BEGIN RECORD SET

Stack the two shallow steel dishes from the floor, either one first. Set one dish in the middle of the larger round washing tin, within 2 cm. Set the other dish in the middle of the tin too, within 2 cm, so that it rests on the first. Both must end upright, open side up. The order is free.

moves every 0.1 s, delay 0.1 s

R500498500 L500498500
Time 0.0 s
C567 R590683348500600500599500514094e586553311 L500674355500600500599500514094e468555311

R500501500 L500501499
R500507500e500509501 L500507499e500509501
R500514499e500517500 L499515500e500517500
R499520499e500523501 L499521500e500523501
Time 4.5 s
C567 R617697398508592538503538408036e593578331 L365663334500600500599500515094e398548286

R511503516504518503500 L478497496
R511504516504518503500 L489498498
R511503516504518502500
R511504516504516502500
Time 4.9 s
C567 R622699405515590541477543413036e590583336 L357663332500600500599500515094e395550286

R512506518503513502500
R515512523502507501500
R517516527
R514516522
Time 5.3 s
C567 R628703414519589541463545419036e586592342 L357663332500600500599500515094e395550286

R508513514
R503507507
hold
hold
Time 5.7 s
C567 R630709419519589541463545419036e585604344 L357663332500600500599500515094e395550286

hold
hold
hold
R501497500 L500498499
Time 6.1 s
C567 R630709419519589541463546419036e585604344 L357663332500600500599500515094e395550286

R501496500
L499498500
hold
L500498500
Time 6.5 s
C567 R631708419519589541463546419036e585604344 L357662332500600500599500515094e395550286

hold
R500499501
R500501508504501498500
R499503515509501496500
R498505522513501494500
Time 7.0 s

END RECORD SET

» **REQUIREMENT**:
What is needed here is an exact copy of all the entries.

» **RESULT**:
Stack the two shallow steel dishes from the floor, either one first. Set one dish in the middle of the larger round washing tin, within 2 cm. Set the other dish in the middle of the tin too, within 2 cm, so that it rests on the first. Both must end upright, open side up. The order is free.

moves every 0.1 s, delay 0.1 s

R500498500 L500498500
Time 0.0 s
C567 R590683348500600500599500514094e586553311 L500674355500600500599500514094e468555311

R500501500 L500501499
R500507500e500509501 L500507499e500509501
R500514499e500517500 L499515500e500517500
R499520499e500523501 L499521500e500523501
Time 4.5 s
C567 R617697398508592538503538408036e593578331 L365663334500600500599500515094e398548286

R511503516504518503500 L478497496
R511504516504518503500 L489498498
R511503516504518502500
R511504516504516502500
Time 4.9 s
C567 R622699405515590541477543413036e590583336 L357663332500600500599500515094e395550286

R512506518503513502500
R515512523502507501500
R517516527
R514516522
Time 5.3 s
C567 R628703414519589541463545419036e586592342 L357663332500600500599500515094e395550286

R508513514
R503507507
hold
hold
Time 5.7 s
C567 R630709419519589541463545419036e585604344 L357663332500600500599500515094e395550286

hold
hold
hold
R501497500 L500498499
Time 6.1 s
C567 R630709419519589541463546419036e585604344 L357663332500600500599500515094e395550286

R501496500
L499498500
hold
L500498500
Time 6.5 s
C567 R631708419519589541463546419036e585604344 L357662332500600500599500515094e395550286

hold
R500499501
R500501508504501498500
R499503515509501496500
R498505522513501494500
Time 7.0 s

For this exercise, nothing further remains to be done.